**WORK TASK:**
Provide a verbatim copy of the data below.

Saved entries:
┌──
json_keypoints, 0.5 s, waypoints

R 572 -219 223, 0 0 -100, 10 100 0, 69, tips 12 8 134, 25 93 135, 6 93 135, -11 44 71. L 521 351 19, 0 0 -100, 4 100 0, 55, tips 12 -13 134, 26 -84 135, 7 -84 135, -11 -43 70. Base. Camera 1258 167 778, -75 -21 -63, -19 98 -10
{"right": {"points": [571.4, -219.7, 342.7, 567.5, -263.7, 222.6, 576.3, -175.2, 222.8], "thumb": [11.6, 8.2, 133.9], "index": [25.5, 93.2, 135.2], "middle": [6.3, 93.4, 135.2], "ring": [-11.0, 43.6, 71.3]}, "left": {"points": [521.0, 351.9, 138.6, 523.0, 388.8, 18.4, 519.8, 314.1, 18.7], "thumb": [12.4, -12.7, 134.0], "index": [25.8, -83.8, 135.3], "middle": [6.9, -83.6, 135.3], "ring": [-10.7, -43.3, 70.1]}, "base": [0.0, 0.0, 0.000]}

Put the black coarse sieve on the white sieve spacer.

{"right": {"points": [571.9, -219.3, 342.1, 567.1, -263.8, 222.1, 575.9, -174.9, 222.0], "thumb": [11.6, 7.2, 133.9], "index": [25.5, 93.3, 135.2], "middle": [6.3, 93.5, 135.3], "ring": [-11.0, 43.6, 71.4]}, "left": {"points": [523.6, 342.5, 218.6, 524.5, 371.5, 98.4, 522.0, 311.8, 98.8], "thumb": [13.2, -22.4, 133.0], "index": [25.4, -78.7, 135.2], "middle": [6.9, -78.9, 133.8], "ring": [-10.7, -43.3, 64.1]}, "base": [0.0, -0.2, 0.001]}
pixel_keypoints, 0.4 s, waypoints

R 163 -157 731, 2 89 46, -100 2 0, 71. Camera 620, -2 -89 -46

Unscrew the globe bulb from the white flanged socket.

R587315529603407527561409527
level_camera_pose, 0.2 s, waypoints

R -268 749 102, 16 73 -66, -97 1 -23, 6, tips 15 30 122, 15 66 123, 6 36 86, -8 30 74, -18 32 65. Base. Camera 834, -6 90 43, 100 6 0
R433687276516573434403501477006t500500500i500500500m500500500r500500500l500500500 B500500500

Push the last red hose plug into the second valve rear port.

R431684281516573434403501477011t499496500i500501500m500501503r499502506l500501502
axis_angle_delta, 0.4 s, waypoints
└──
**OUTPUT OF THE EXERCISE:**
json_keypoints, 0.5 s, waypoints

R 572 -219 223, 0 0 -100, 10 100 0, 69, tips 12 8 134, 25 93 135, 6 93 135, -11 44 71. L 521 351 19, 0 0 -100, 4 100 0, 55, tips 12 -13 134, 26 -84 135, 7 -84 135, -11 -43 70. Base. Camera 1258 167 778, -75 -21 -63, -19 98 -10
{"right": {"points": [571.4, -219.7, 342.7, 567.5, -263.7, 222.6, 576.3, -175.2, 222.8], "thumb": [11.6, 8.2, 133.9], "index": [25.5, 93.2, 135.2], "middle": [6.3, 93.4, 135.2], "ring": [-11.0, 43.6, 71.3]}, "left": {"points": [521.0, 351.9, 138.6, 523.0, 388.8, 18.4, 519.8, 314.1, 18.7], "thumb": [12.4, -12.7, 134.0], "index": [25.8, -83.8, 135.3], "middle": [6.9, -83.6, 135.3], "ring": [-10.7, -43.3, 70.1]}, "base": [0.0, 0.0, 0.000]}

Put the black coarse sieve on the white sieve spacer.

{"right": {"points": [571.9, -219.3, 342.1, 567.1, -263.8, 222.1, 575.9, -174.9, 222.0], "thumb": [11.6, 7.2, 133.9], "index": [25.5, 93.3, 135.2], "middle": [6.3, 93.5, 135.3], "ring": [-11.0, 43.6, 71.4]}, "left": {"points": [523.6, 342.5, 218.6, 524.5, 371.5, 98.4, 522.0, 311.8, 98.8], "thumb": [13.2, -22.4, 133.0], "index": [25.4, -78.7, 135.2], "middle": [6.9, -78.9, 133.8], "ring": [-10.7, -43.3, 64.1]}, "base": [0.0, -0.2, 0.001]}
pixel_keypoints, 0.4 s, waypoints

R 163 -157 731, 2 89 46, -100 2 0, 71. Camera 620, -2 -89 -46

Unscrew the globe bulb from the white flanged socket.

R587315529603407527561409527
level_camera_pose, 0.2 s, waypoints

R -268 749 102, 16 73 -66, -97 1 -23, 6, tips 15 30 122, 15 66 123, 6 36 86, -8 30 74, -18 32 65. Base. Camera 834, -6 90 43, 100 6 0
R433687276516573434403501477006t500500500i500500500m500500500r500500500l500500500 B500500500

Push the last red hose plug into the second valve rear port.

R431684281516573434403501477011t499496500i500501500m500501503r499502506l500501502
axis_angle_delta, 0.4 s, waypoints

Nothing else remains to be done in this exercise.